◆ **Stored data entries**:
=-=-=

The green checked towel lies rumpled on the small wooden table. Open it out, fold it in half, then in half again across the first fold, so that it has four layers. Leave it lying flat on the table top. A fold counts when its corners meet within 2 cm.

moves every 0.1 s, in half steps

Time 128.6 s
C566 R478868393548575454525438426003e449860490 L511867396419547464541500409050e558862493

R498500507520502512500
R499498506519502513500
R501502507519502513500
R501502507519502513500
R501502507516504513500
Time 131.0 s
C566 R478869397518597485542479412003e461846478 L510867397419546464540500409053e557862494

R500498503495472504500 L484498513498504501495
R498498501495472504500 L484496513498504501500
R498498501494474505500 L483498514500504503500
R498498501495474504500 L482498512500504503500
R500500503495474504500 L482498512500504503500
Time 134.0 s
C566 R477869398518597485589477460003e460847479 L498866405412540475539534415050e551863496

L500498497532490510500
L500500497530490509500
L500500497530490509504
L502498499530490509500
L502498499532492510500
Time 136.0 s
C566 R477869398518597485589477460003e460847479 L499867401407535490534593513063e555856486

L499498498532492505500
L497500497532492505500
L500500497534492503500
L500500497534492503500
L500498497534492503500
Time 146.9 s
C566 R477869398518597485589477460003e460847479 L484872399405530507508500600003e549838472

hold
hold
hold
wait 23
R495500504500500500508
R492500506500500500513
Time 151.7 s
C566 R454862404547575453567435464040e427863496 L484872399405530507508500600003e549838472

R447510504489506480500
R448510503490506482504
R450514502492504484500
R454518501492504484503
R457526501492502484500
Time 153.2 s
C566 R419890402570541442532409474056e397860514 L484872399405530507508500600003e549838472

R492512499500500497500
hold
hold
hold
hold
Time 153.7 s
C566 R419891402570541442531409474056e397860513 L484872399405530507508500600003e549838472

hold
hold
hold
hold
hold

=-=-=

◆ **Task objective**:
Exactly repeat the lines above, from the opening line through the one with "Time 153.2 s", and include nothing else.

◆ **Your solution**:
The green checked towel lies rumpled on the small wooden table. Open it out, fold it in half, then in half again across the first fold, so that it has four layers. Leave it lying flat on the table top. A fold counts when its corners meet within 2 cm.

moves every 0.1 s, in half steps

Time 128.6 s
C566 R478868393548575454525438426003e449860490 L511867396419547464541500409050e558862493

R498500507520502512500
R499498506519502513500
R501502507519502513500
R501502507519502513500
R501502507516504513500
Time 131.0 s
C566 R478869397518597485542479412003e461846478 L510867397419546464540500409053e557862494

R500498503495472504500 L484498513498504501495
R498498501495472504500 L484496513498504501500
R498498501494474505500 L483498514500504503500
R498498501495474504500 L482498512500504503500
R500500503495474504500 L482498512500504503500
Time 134.0 s
C566 R477869398518597485589477460003e460847479 L498866405412540475539534415050e551863496

L500498497532490510500
L500500497530490509500
L500500497530490509504
L502498499530490509500
L502498499532492510500
Time 136.0 s
C566 R477869398518597485589477460003e460847479 L499867401407535490534593513063e555856486

L499498498532492505500
L497500497532492505500
L500500497534492503500
L500500497534492503500
L500498497534492503500
Time 146.9 s
C566 R477869398518597485589477460003e460847479 L484872399405530507508500600003e549838472

hold
hold
hold
wait 23
R495500504500500500508
R492500506500500500513
Time 151.7 s
C566 R454862404547575453567435464040e427863496 L484872399405530507508500600003e549838472

R447510504489506480500
R448510503490506482504
R450514502492504484500
R454518501492504484503
R457526501492502484500
Time 153.2 s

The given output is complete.